By Jim Knippenberg
The Cincinnati Enquirer
Something mysterious was happening to Steve Kissing. Something he couldn't explain. So, like any 11-year-old in the sometimes over-zealous Catholic school system of the 1960s and '70s, he blamed the devil.
That's the story he tells in Running from the Devil: A Memoir of a Boy Possessed, a funny, sad, chatty, memoir about battling demons while growing up in Cincinnati.
Specifically, Kissing grew up in Price Hill, attended St. William's elementary school - "God's holy mountain" he calls it - then Elder High School and the College of Mount St. Joseph. Today, he's an advertising copywriter and contributor to Cincinnati Magazine who lives in Deer Park with his wife and two daughters - and no demons.
Actually there never were any demons, but saying more would be giving away too much about this wonderfully droll coming-of-age book. Kissing thought he was possessed because he began having hallucinations at age 11. He never told his parents or anyone else as the hallucinations got progressively more bizarre, continuing until his final year of high school when things boiled over into a crisis.
To fight what he was pretty sure was the devil come to call, the self-proclaimed dork - "the prince of darkness meets the prince of dorkness," he says at one point - decided to dedicate his life to Christ.
He trains obsessively and becomes a high school track star. For Jesus.
He volunteers tons of time working in Catholic youth groups. For Jesus.
He promises to date only the purest of girls, none of those trashy numbers who actually kiss on the first date. For Jesus.
Problem is, he's a growing lad doing a lot of typical growing lad things. Shoplifting candy bars or stealing money from mom to feed a sugar habit? You bet. Drinking too much beer while way under age? Every weekend. Telling huge lies to cover his tracks? Automatically. Fantasizing - vividly fantasizing - about girls? Almost daily.
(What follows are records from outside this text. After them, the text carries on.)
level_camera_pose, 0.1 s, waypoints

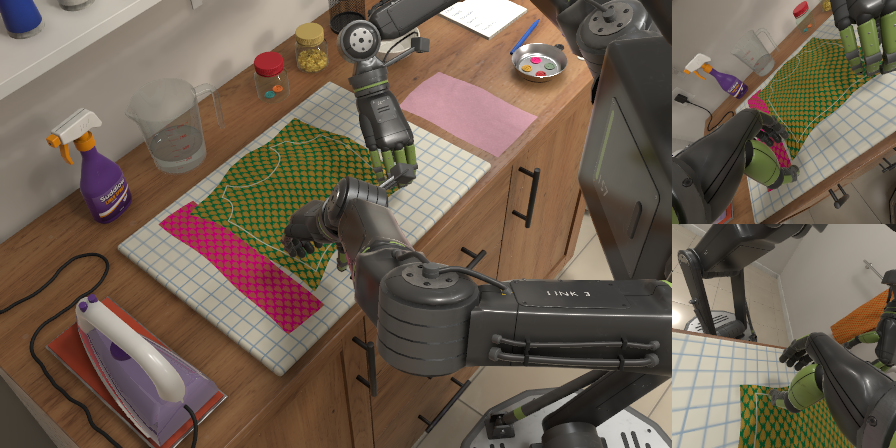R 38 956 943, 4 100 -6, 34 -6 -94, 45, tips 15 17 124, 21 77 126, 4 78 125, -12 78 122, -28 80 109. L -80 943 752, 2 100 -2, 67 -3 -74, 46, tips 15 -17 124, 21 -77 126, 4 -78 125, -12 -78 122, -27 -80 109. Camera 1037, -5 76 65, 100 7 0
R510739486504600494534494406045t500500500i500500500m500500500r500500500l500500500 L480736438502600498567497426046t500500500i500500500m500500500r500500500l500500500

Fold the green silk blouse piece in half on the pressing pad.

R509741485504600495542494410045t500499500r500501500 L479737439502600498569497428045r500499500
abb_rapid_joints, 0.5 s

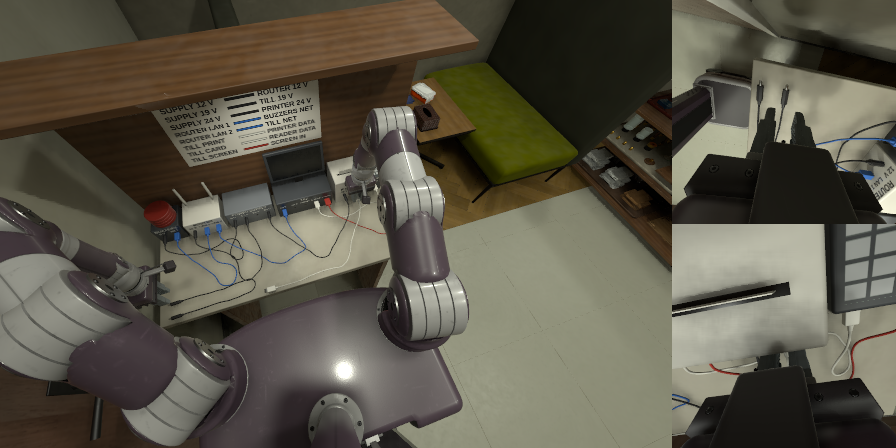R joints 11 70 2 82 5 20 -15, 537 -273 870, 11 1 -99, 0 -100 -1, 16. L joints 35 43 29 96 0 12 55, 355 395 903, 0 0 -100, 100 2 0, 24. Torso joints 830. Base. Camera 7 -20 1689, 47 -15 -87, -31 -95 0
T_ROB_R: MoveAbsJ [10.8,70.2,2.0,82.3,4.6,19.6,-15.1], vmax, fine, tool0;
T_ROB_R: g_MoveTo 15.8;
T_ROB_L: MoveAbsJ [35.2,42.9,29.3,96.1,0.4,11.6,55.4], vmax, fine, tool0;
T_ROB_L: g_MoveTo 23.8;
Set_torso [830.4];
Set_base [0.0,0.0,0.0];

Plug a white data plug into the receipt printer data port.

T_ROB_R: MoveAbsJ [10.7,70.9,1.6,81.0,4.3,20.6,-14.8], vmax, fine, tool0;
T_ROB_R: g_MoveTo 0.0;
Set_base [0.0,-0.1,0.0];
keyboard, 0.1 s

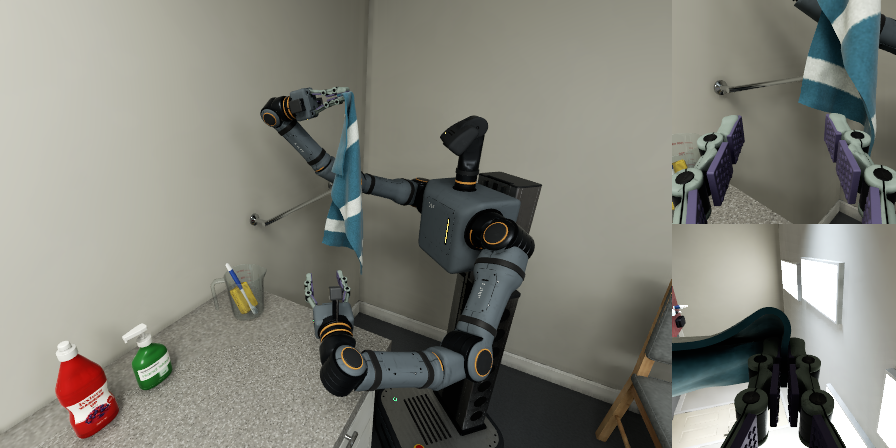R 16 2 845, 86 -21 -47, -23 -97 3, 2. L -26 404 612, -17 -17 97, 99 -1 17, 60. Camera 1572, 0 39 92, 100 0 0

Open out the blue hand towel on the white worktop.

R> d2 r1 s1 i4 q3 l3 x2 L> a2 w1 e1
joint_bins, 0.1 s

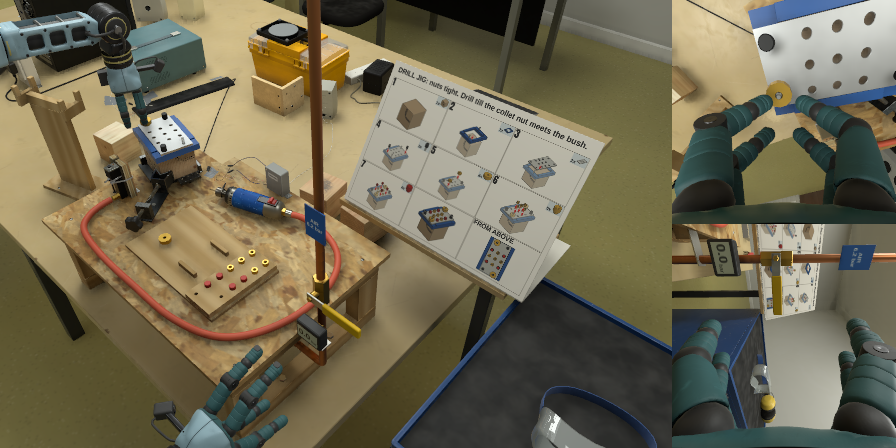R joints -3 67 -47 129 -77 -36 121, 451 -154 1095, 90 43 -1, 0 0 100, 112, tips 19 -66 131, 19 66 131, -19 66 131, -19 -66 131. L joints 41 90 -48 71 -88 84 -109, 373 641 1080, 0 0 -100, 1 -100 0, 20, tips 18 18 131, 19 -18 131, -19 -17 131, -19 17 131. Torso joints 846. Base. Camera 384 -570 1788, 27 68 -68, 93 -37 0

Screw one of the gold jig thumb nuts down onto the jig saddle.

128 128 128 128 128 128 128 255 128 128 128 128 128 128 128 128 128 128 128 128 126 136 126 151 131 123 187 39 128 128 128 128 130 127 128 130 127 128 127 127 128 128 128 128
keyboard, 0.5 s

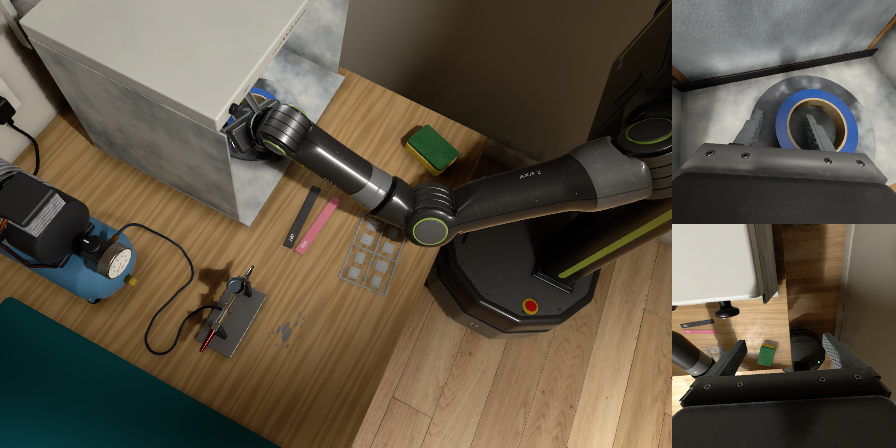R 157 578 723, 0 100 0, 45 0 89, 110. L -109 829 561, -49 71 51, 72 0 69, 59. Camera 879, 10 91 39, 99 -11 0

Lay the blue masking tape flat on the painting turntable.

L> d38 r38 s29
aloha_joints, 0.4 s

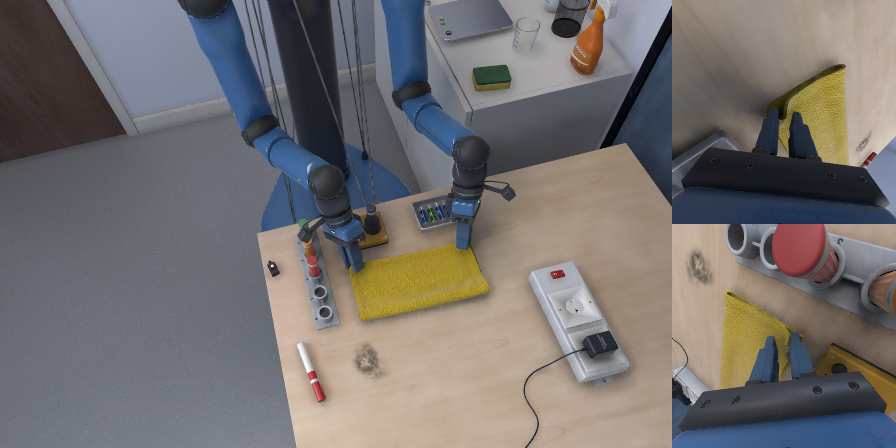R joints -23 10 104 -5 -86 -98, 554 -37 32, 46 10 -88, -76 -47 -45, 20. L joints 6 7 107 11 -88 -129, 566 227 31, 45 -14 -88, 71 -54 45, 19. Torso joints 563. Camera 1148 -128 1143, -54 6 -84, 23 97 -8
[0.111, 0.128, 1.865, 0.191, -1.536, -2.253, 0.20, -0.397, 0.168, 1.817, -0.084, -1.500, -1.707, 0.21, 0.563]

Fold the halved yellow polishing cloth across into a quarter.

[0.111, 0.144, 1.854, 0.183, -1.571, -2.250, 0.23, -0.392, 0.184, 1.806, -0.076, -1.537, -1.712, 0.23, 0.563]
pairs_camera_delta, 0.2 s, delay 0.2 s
Kissing tells his tale with wry and merciless self-mockery, usually delivered in the form of a one-liner or a well-placed adjective. Like the story of his fifth-grade class photo for which he folded a piece of notebook paper to put in his shirt pocket in a "lame attempt at mimicking the sophisticated look of a kerchief in a suit pocket." Or when he discusses his attempts at exorcism using Wonder bread and stolen holy water.
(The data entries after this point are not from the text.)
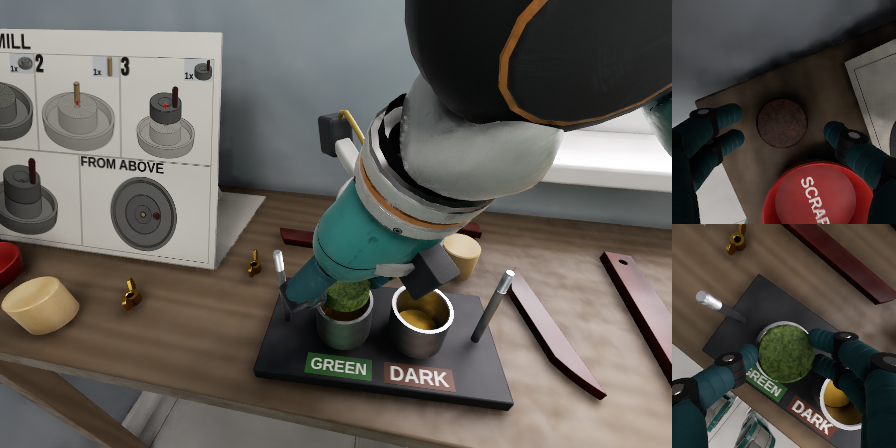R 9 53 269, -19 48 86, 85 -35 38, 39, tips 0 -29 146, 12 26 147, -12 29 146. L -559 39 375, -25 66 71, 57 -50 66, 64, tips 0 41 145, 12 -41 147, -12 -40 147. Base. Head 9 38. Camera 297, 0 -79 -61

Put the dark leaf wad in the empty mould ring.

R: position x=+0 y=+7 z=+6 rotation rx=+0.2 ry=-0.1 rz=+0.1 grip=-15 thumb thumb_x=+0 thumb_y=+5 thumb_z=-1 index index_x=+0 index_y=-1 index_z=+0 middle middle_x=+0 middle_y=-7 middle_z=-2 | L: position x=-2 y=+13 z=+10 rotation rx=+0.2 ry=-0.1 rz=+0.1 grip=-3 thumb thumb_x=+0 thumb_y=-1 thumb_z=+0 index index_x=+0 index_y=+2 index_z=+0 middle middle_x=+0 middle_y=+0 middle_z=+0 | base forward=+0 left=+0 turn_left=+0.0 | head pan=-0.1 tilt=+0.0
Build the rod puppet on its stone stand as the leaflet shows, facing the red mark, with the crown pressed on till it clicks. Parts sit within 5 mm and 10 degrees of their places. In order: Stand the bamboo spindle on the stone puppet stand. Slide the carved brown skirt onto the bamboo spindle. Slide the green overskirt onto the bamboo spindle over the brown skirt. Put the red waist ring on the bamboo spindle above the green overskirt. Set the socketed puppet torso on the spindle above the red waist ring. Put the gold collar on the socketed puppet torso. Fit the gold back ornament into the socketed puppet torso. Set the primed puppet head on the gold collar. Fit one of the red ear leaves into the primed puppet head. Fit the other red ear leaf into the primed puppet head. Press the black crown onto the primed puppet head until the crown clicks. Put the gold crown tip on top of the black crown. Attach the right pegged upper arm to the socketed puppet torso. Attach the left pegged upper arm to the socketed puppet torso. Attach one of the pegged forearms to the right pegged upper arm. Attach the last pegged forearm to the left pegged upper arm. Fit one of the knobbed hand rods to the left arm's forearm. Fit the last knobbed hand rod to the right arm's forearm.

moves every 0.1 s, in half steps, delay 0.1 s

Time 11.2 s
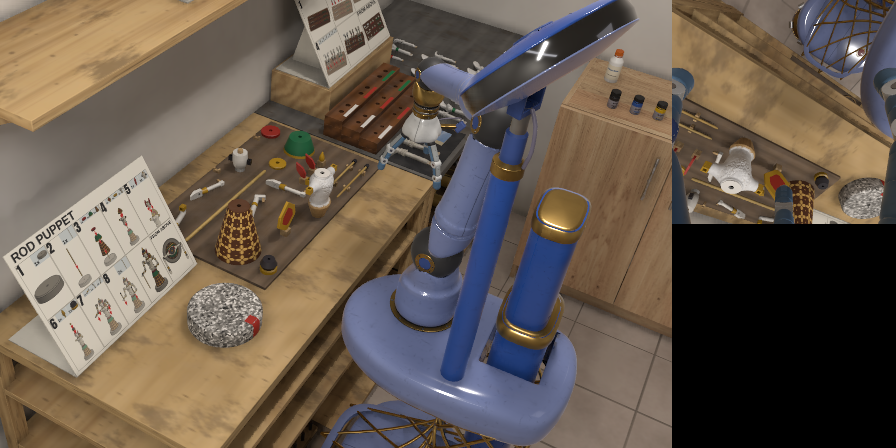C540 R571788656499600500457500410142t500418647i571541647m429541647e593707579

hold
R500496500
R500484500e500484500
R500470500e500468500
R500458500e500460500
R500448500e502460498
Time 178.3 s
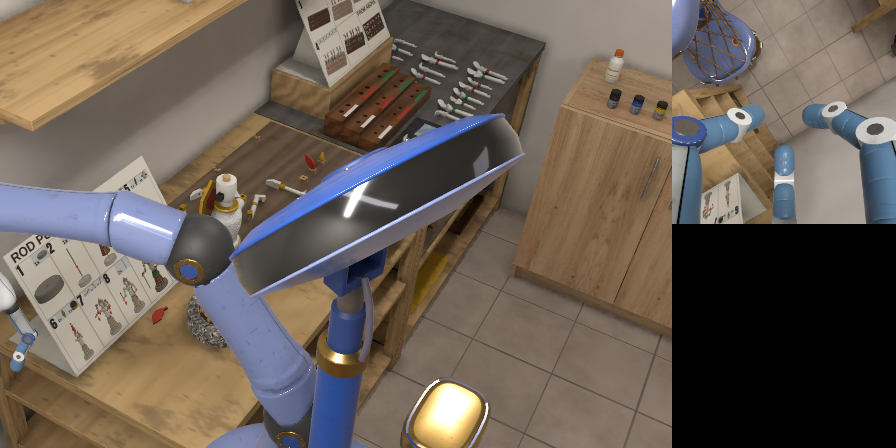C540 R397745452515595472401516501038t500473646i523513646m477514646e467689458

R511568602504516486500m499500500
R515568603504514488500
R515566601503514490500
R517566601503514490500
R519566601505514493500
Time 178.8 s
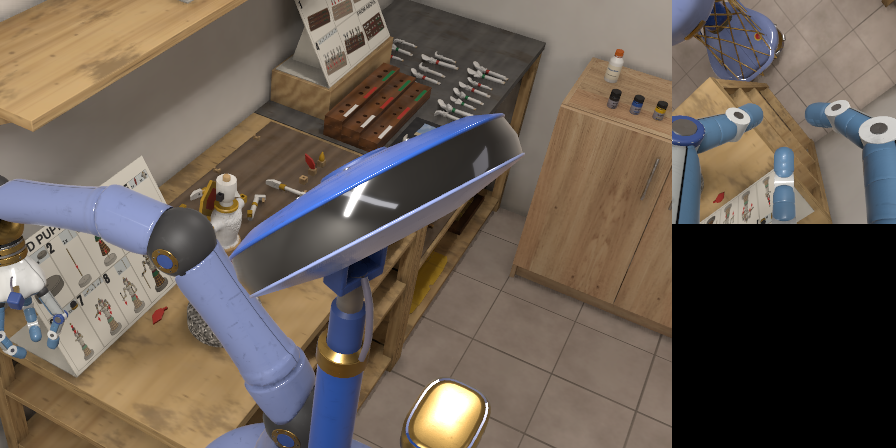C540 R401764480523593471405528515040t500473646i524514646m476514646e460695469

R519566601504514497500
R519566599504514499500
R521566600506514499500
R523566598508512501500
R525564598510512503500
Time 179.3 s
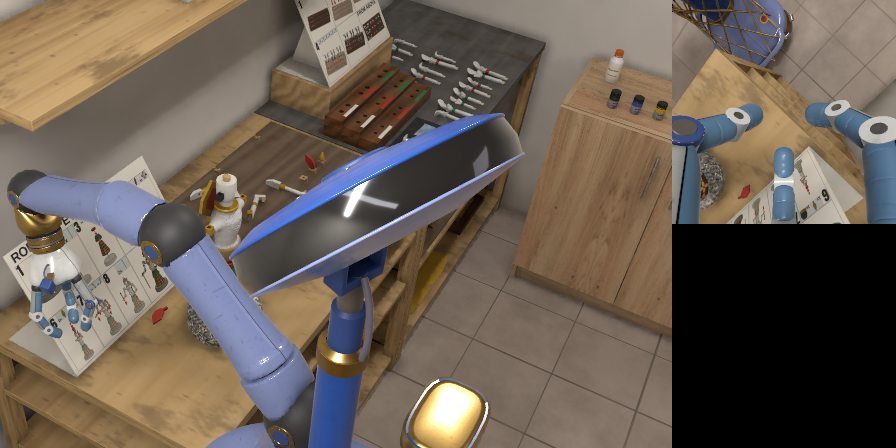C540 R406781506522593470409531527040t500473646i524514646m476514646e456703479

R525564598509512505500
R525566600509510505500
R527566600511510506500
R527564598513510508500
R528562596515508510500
Little things like this, delivered on most every page, add up to a bunch of smiles. So do the oddball characters, like the slightly off-center uncle who hands out slices of bread to Halloween trick-or-treaters. Or the grandfather who gargles every morning with bleach. Even dad's drinking problem - or rather Kissing's way of dealing with it - is handled with humor.
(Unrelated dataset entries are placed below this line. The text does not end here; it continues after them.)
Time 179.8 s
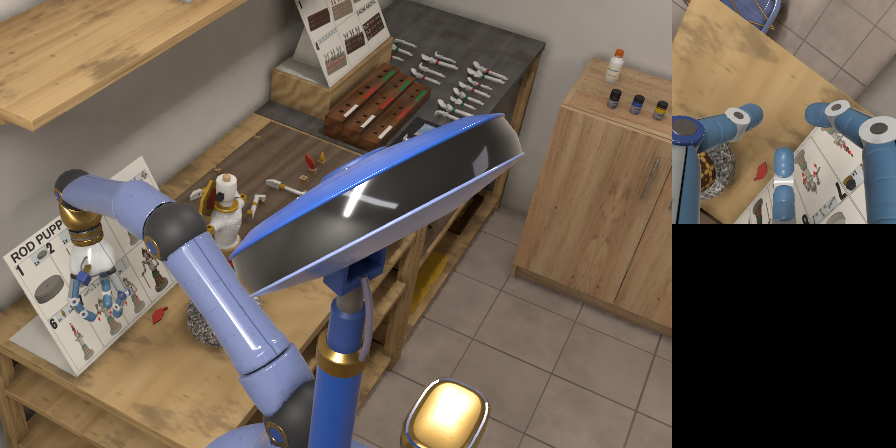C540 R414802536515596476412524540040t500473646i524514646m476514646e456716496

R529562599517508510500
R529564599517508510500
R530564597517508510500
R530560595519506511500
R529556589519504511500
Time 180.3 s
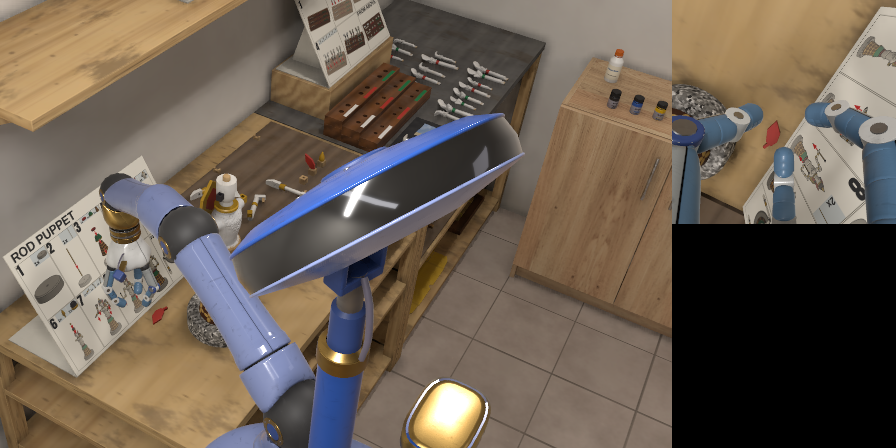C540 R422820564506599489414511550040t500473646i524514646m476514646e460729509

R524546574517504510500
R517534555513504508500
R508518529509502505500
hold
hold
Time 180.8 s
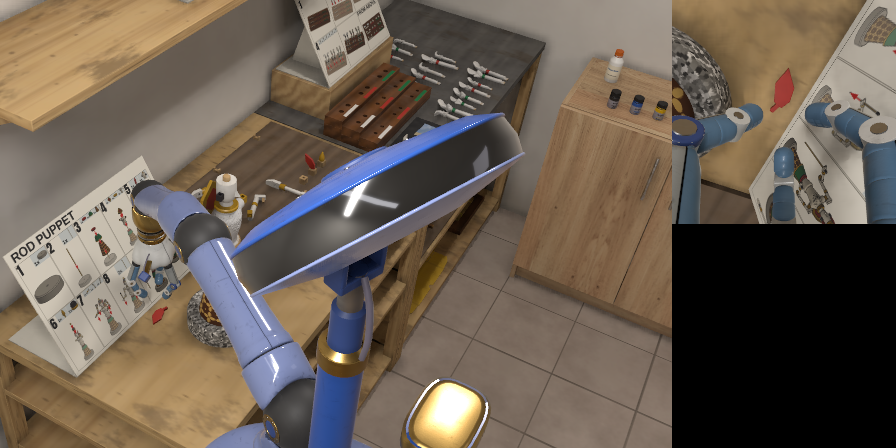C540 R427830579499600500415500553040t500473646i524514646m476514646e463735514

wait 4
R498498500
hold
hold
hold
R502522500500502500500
Biggest smile of all is the conflict that arises out of dedicating his life to Christ while still doing his naughty deeds. You smile because, well, most everyone went through the same conflicts growing up.
That's what gives Running its teeth. Though most of us probably never chalked it up to demonic possession, we have all thought, said and done the same things, suffered the same insecurities, had that same angry pimple, fought the same battles, had the same hurt feelings and the same exhilarations. Kissing tells his story in a breezy, pull-up-a-chair style that makes for quick and comfy reading. No deep philosophical meanderings, though the way he presents his actions sometimes leads the reader into a few of his own. It also leads the reader into his own awkward memories, and that's another part of the fun. It forces readers to look back and maybe realize that "Omigosh, I did that. I guess I was that dorky, too."
One warning for west-side readers who intend to go looking for familiar names: Don't. He changed most of them.
One warning for east-side readers who might not consider the book because they think the west side is totally provincial: It is, but the book isn't.